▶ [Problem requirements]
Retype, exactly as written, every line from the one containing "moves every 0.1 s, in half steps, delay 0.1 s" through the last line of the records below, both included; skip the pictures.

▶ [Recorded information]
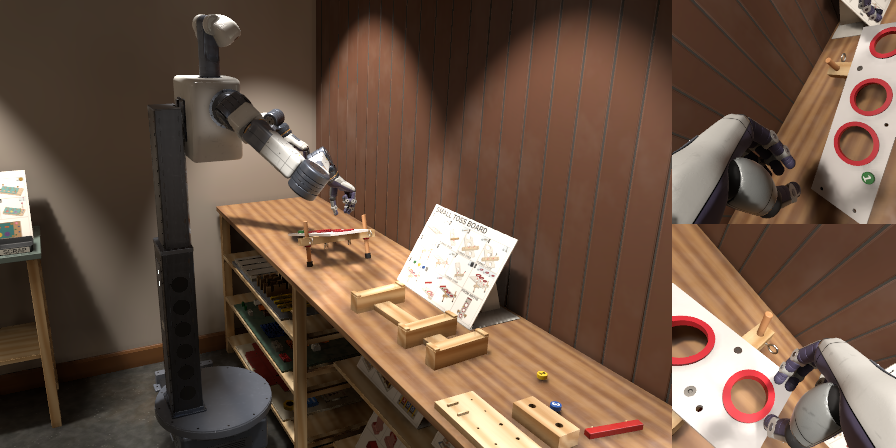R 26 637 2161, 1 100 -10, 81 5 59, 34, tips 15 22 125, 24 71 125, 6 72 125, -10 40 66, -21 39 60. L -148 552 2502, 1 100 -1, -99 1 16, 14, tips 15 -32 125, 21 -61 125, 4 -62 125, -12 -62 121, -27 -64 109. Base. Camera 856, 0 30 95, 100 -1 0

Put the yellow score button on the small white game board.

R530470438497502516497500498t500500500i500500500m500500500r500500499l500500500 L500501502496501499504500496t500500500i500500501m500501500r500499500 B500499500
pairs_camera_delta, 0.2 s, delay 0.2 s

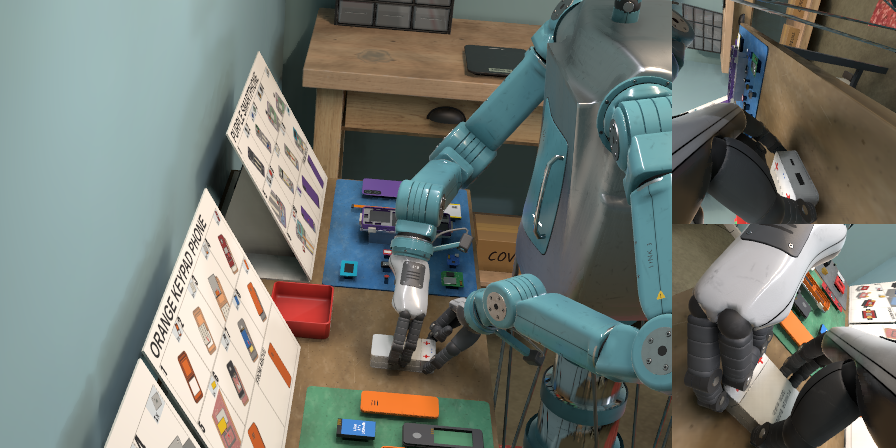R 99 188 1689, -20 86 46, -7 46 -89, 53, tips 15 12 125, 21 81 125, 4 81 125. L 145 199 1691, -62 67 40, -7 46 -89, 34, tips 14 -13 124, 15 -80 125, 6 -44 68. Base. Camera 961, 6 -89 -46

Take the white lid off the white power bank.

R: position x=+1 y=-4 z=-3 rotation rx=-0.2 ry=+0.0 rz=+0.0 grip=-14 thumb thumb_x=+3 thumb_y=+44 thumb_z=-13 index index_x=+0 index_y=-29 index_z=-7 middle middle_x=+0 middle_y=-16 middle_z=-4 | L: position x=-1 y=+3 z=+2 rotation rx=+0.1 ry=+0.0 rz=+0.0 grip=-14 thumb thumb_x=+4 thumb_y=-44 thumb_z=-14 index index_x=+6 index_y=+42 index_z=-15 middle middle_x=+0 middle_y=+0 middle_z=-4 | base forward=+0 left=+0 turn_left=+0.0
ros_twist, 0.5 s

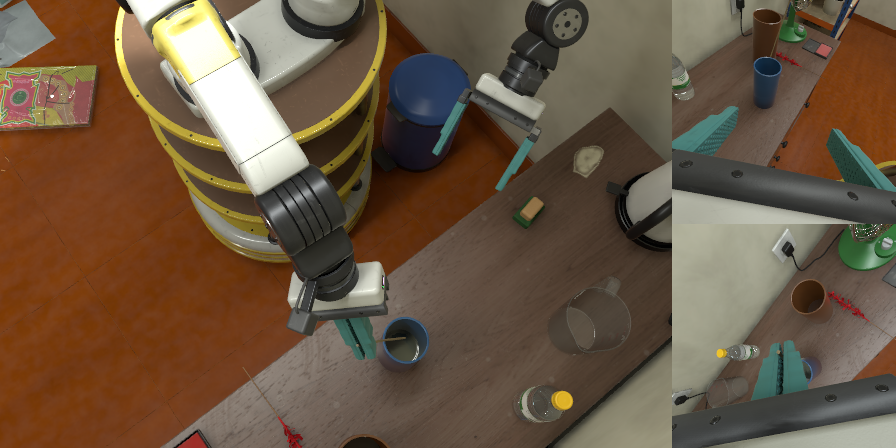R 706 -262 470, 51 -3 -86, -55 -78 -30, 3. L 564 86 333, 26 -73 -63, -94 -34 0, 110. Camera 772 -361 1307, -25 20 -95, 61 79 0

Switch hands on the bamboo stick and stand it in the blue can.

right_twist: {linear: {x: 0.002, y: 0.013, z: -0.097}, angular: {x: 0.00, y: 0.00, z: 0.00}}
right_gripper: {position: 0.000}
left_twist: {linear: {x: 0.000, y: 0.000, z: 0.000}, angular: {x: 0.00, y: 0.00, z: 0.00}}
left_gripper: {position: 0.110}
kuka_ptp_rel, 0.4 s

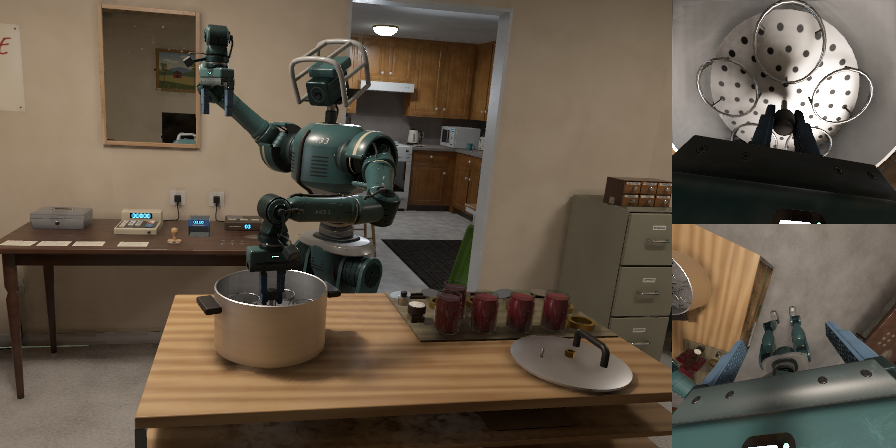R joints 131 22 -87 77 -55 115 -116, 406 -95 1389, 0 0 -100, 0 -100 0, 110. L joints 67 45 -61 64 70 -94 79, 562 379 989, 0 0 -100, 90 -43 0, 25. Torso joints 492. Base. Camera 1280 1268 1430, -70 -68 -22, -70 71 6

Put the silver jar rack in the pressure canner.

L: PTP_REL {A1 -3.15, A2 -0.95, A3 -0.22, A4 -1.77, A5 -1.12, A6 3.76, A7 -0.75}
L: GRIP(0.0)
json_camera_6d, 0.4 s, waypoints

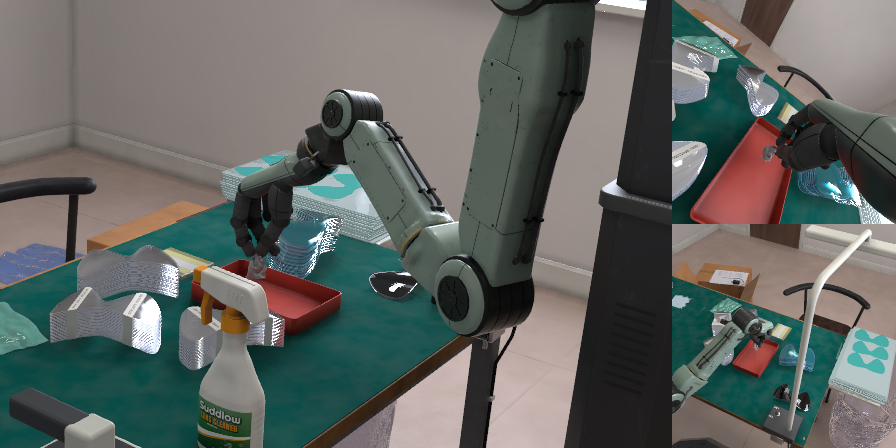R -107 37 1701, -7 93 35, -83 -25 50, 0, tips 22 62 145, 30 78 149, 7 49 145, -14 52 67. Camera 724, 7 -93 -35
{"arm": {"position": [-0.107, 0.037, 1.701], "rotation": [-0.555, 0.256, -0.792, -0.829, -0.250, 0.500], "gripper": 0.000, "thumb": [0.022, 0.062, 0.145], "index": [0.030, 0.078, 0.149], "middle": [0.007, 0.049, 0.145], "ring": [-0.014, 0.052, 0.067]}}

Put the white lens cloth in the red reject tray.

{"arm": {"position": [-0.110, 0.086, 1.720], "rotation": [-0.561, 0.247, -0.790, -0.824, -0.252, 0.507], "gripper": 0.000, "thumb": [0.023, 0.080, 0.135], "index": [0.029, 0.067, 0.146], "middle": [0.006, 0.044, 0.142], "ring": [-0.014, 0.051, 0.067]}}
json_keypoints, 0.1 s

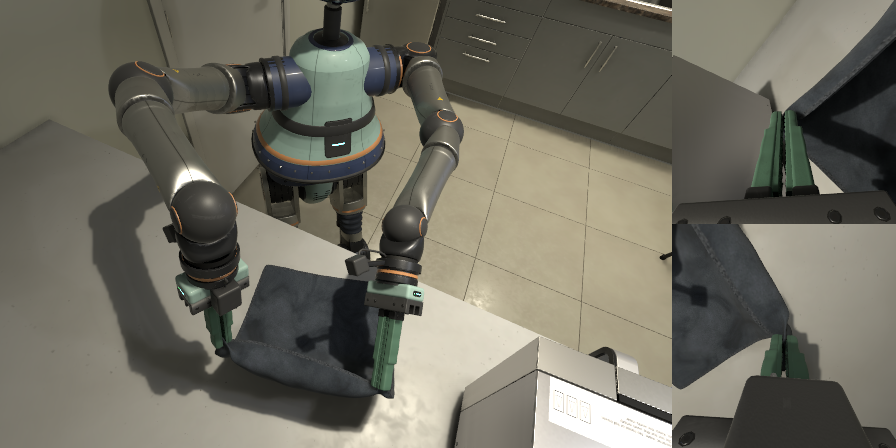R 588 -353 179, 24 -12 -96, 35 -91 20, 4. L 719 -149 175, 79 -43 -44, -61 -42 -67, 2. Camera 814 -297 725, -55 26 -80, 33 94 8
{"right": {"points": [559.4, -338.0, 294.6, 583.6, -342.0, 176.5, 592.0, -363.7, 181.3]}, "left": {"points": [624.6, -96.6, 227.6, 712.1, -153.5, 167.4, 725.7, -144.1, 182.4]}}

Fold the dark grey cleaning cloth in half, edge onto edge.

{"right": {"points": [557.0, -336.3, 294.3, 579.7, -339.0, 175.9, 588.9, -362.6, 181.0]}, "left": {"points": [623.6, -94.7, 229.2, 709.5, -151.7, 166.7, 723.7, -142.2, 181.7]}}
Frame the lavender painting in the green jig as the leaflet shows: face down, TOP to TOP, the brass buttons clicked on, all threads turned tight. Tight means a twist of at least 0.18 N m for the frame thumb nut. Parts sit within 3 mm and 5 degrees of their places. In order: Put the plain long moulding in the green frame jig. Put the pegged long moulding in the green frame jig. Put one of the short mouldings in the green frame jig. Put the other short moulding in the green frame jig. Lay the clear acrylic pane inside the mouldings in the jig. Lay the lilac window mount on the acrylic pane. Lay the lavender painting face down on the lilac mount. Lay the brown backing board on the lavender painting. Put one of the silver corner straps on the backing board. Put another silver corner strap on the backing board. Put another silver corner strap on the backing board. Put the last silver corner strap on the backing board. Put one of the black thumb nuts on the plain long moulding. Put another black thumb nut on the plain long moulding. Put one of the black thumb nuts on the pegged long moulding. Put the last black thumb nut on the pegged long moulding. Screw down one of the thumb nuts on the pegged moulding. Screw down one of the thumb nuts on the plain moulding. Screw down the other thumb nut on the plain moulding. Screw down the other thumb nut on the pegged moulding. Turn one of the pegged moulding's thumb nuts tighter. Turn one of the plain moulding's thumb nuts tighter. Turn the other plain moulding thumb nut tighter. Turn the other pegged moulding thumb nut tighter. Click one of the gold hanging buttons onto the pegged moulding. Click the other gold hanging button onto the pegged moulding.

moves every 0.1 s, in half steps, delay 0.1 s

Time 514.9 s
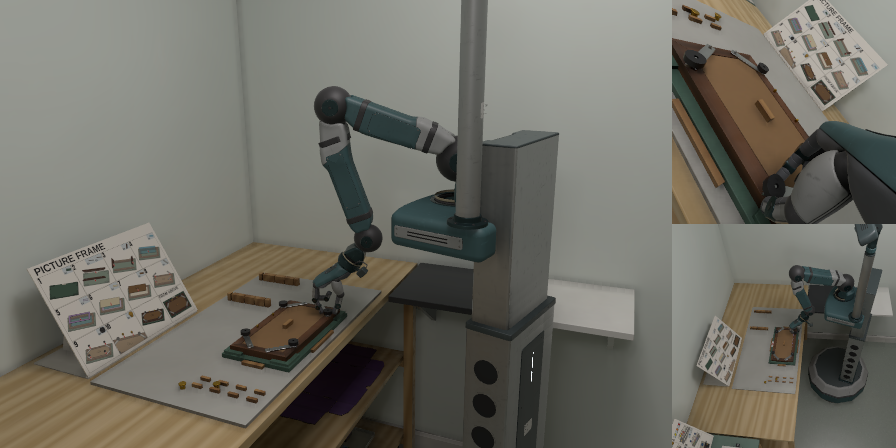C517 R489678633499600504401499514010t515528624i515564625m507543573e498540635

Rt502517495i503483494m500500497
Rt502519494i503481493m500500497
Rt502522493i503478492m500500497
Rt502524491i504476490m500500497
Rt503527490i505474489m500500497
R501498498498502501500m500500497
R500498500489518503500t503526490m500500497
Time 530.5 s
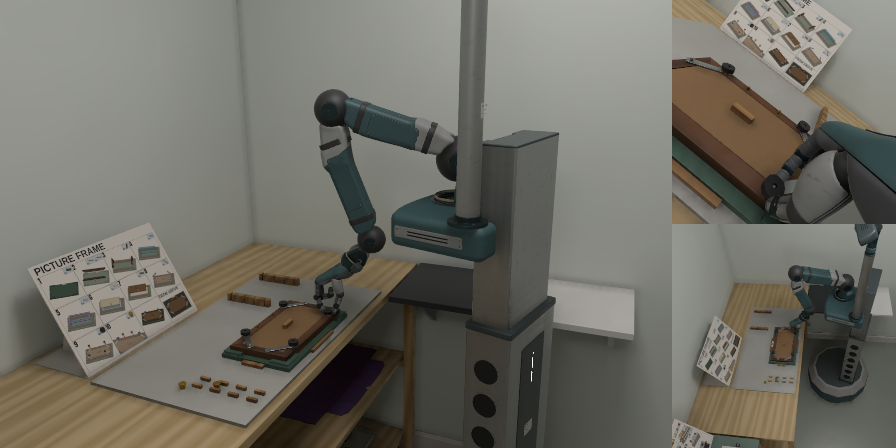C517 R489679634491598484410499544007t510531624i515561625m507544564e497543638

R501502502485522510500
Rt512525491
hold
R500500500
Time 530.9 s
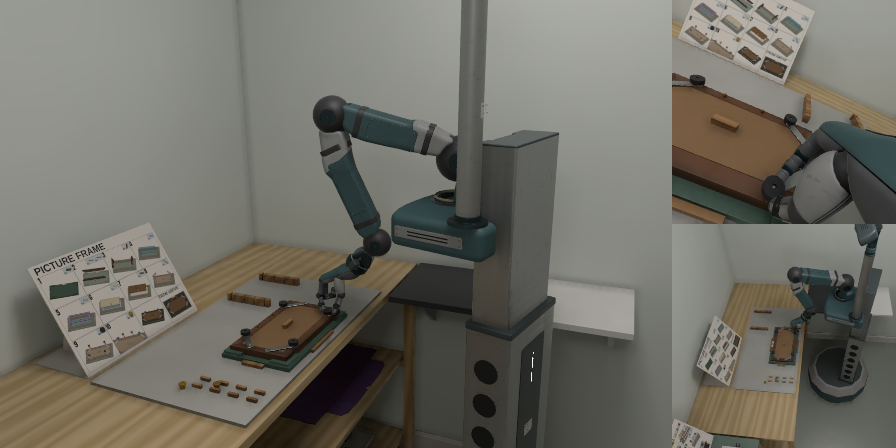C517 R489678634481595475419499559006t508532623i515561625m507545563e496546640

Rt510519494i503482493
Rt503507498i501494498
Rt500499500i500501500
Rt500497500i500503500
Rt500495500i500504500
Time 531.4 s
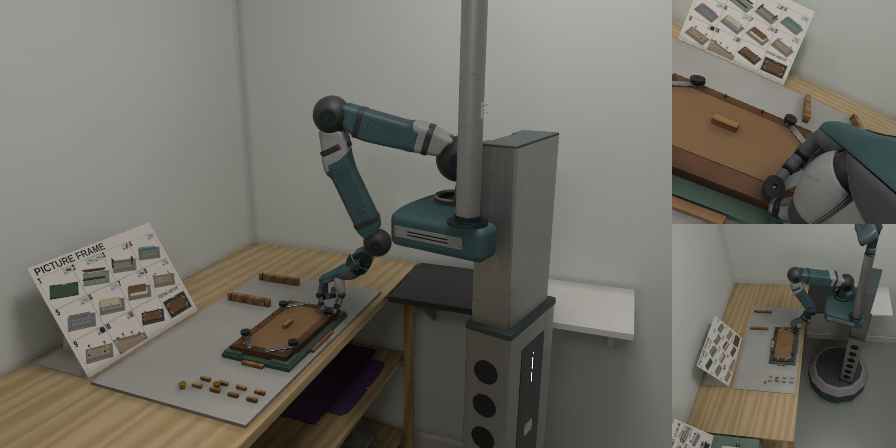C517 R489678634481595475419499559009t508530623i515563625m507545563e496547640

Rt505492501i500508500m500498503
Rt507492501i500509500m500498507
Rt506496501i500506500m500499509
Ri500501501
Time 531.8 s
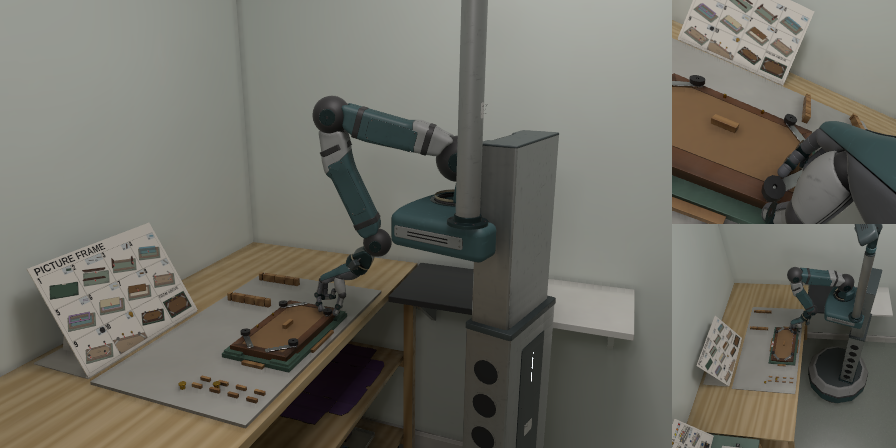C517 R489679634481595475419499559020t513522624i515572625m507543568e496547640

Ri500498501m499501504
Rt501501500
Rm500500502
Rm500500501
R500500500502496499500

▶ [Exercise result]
moves every 0.1 s, in half steps, delay 0.1 s

Time 514.9 s
C517 R489678633499600504401499514010t515528624i515564625m507543573e498540635

Rt502517495i503483494m500500497
Rt502519494i503481493m500500497
Rt502522493i503478492m500500497
Rt502524491i504476490m500500497
Rt503527490i505474489m500500497
R501498498498502501500m500500497
R500498500489518503500t503526490m500500497
Time 530.5 s
C517 R489679634491598484410499544007t510531624i515561625m507544564e497543638

R501502502485522510500
Rt512525491
hold
R500500500
Time 530.9 s
C517 R489678634481595475419499559006t508532623i515561625m507545563e496546640

Rt510519494i503482493
Rt503507498i501494498
Rt500499500i500501500
Rt500497500i500503500
Rt500495500i500504500
Time 531.4 s
C517 R489678634481595475419499559009t508530623i515563625m507545563e496547640

Rt505492501i500508500m500498503
Rt507492501i500509500m500498507
Rt506496501i500506500m500499509
Ri500501501
Time 531.8 s
C517 R489679634481595475419499559020t513522624i515572625m507543568e496547640

Ri500498501m499501504
Rt501501500
Rm500500502
Rm500500501
R500500500502496499500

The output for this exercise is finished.